Tuesday 14 October 2014

From The Ashes

Annie Powell writes:

What is there to be hopeful about in 2014 Britain? What is there to be proud of?

These aren’t easy questions to answer.

Britain today is a place where living standards are falling and secure and decently-paid jobs are harder to come by; where for many the chance of securing a decent home – be it social housing or mortgaged housing – is diminishing; where the NHS is slowly disintegrating and where we and our relatives face a frightening and expensive old age ‘cared’ for by underpaid and often resentful staff.

t’s almost a cliché to observe that mainstream politics has so far failed to provide any kind of light at the end of the tunnel, with nothing on offer but the Tories’ brutal austerity or Labour’s austerity-lite.

As many have pointed out, this lack of hope fosters the darker side of nationalism and the politics of hate pedalled by UKIP.

But it doesn’t have to be like this. In the NHS, Labour has a chance to inspire hope and to markedly improve people’s lives.

When asked what makes us proud to be British, one of the most common responses is ‘the NHS’.

An Ipsos Mori poll commissioned by Channel 4 in 2012, for example, asked people to pick from a list the two or three things that made them most proud to be British: the NHS came second, after ‘our history’.

In 2013, the NHS topped a poll of icons that make people proud to be British.

And we are right to be proud, not just because it’s morally right that healthcare shouldn’t be the preserve of the well-off but also because, for the moment anyway, the NHS is one of, if not the, best healthcare system in the world in terms of quality, access and efficiency.

In particular the difference between the NHS and the privatised US healthcare system is striking: on average each American spends two and a half times as much on healthcare as those in the UK yet US citizens have a significantly lower life expectancy.

But the NHS faces unprecedented challenges. These are well known.

We have an ageing society where people live longer, work – and thus pay tax – for a smaller portion of their lives and require more care.

Instead of meeting those challenges, the coalition has cut the number of qualified nurses, spent £3 billion on an unnecessary reorganisation and enforced £20 billion of ‘efficiency savings’ over four years which has left many hospitals facing financial crisis.

The effects?
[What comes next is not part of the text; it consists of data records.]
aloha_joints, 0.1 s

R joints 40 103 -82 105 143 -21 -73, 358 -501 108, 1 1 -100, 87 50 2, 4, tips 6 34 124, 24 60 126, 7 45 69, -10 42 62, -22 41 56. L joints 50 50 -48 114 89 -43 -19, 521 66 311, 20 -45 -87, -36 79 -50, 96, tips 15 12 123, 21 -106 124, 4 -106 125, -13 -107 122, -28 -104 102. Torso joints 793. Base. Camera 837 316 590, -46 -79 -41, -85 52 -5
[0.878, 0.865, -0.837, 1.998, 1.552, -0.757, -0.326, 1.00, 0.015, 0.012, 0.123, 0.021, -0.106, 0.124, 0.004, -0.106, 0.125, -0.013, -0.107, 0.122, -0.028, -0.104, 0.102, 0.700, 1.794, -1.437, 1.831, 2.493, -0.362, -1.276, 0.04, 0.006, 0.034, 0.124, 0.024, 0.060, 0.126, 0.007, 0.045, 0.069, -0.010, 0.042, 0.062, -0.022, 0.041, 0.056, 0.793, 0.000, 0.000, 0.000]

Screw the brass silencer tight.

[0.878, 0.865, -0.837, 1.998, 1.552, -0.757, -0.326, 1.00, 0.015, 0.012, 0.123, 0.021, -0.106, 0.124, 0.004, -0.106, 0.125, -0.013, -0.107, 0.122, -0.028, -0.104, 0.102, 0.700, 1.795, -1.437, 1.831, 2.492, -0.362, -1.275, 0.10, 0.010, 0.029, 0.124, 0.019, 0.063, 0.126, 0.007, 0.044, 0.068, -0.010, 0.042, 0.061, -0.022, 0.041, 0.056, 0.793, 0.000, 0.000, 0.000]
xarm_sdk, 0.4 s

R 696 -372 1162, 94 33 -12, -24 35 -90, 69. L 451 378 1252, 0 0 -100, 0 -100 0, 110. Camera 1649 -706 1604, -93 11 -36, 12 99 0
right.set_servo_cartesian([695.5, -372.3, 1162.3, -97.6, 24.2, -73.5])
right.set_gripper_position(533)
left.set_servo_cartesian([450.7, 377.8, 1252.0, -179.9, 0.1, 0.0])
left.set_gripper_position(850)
A survey in February found that 57 per cent of nurses believe that wards are ‘dangerously understaffed’. In 2013 the BBC reported that A&E departments are understaffed by an average of 10 per cent.

In April Britain’s leading obstetrician said that it was legitimate to ask whether understaffing of maternity wards was contributing to current rates of baby death and brain damage.

Labour’s proposed solution is a mansion tax, a new tobacco levy and a tax avoidance clamp-down.

These measures are projected to raise £2.5 billion in their first year and that wouldn’t even be the first year of a Labour Parliament. Compare this with the £30 billion deficit that NHS England is forecasting by 2020. 

There is a further problem with the mansion tax: by definition it only raises money from the wealthy, and that money is earmarked for the NHS (it’s irrelevant that money is fungible, it’s the spin and public perception that matter.)

Given the movement towards taking the poor out of earnings-related tax altogether (while off-setting gains with cuts to benefits, of course), Labour risks giving the right the political space to argue that ‘hardworking taxpayers’ (i.e. the rich) pay a disproportionate amount for a health service that everyone can use but to which a decreasing number of people contribute.

The public want a world-class health system that is free at the point of entry and they are willing to pay for it. 

A recent poll by ComRes found that 49 per cent of people would pay more tax to help fund the NHS, 33 per cent would not be ready to do so and 18 per cent did not know.

This willingness to contribute more to the health service is the highest in ten years.

Given the need for funds and the public willingness – desire, even – to pay, it would be extraordinary if Labour didn’t propose a tax to save the NHS.

And yet this is exactly what Ed Balls has refused to do, stating last month that “I want to do whatever it takes to save the NHS under a Labour government, but I am not proposing any tax rises”.

The naysayers will balk at the prospect of Labour discussing a tax rise, but if Labour cannot propose and promote a small increase in contributions to save a national icon, the party is no longer fit for purpose.

The rhetoric needed to rouse and enhance support for this policy almost writes itself.

In 1945, the British public gave their support for a national health service free at the point of use that would be funded by the British people.

For over 65 years that service has been world-class.

We now find ourselves in a similar position to the British public after World War II. The needs of our changing society are such that we have to be as pioneering as we were in 1945.

That will involve innovation, for example by bringing together health and social care, but it will also need the support and contribution of the public.

Not much extra, just a little bit each, but that little bit from everyone means that we can once again be proud of creating a world-class health service that we all own and all benefit from.